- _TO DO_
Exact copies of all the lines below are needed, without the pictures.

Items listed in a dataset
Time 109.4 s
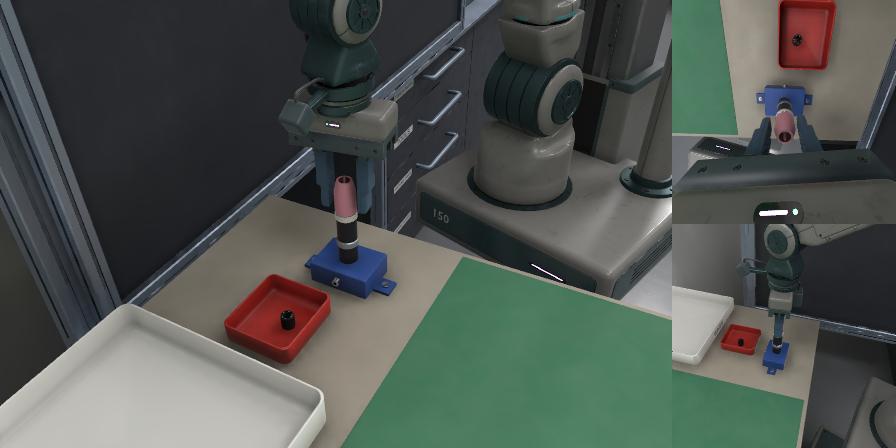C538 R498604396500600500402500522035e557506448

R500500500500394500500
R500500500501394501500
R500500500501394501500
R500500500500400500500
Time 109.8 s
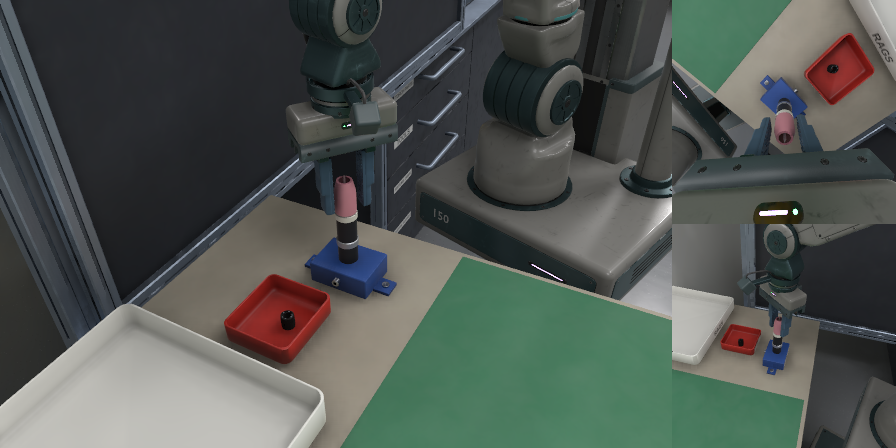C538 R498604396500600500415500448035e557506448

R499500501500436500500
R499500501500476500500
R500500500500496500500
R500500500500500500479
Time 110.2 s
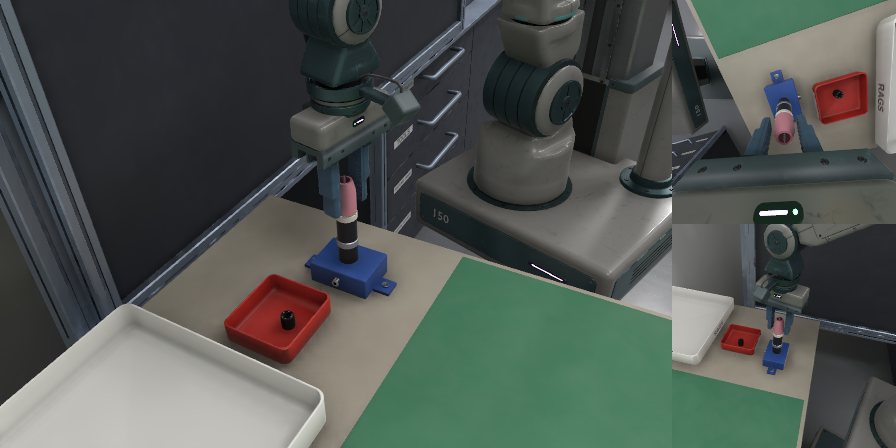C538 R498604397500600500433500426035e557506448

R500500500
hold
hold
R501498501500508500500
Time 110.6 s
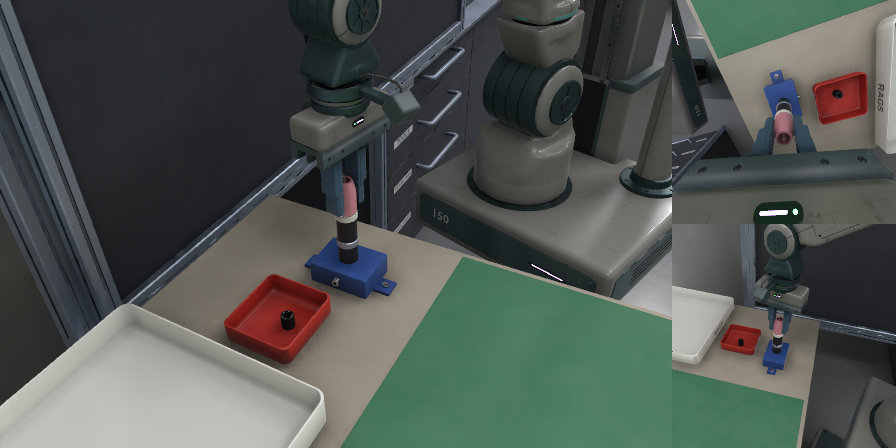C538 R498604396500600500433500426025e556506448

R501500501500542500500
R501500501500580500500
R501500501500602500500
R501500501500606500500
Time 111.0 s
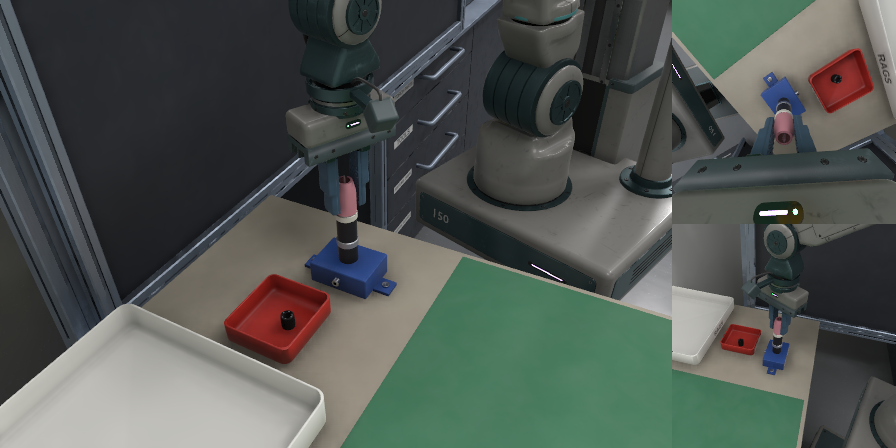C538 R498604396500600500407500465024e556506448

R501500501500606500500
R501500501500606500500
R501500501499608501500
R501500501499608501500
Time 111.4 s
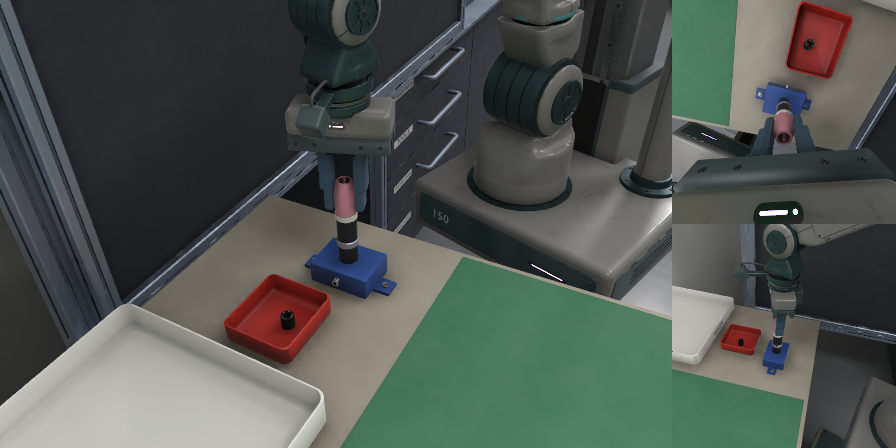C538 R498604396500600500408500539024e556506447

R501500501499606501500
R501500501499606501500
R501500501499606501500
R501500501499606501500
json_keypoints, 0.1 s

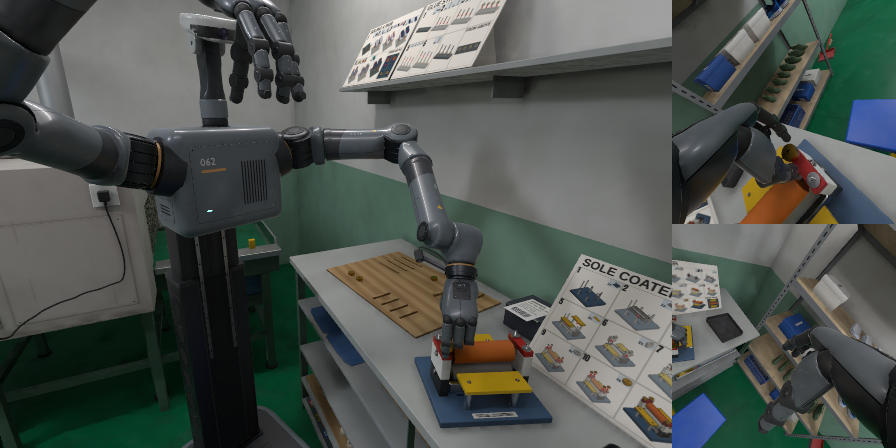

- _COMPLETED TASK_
Time 109.4 s
C538 R498604396500600500402500522035e557506448

R500500500500394500500
R500500500501394501500
R500500500501394501500
R500500500500400500500
Time 109.8 s
C538 R498604396500600500415500448035e557506448

R499500501500436500500
R499500501500476500500
R500500500500496500500
R500500500500500500479
Time 110.2 s
C538 R498604397500600500433500426035e557506448

R500500500
hold
hold
R501498501500508500500
Time 110.6 s
C538 R498604396500600500433500426025e556506448

R501500501500542500500
R501500501500580500500
R501500501500602500500
R501500501500606500500
Time 111.0 s
C538 R498604396500600500407500465024e556506448

R501500501500606500500
R501500501500606500500
R501500501499608501500
R501500501499608501500
Time 111.4 s
C538 R498604396500600500408500539024e556506447

R501500501499606501500
R501500501499606501500
R501500501499606501500
R501500501499606501500
json_keypoints, 0.1 s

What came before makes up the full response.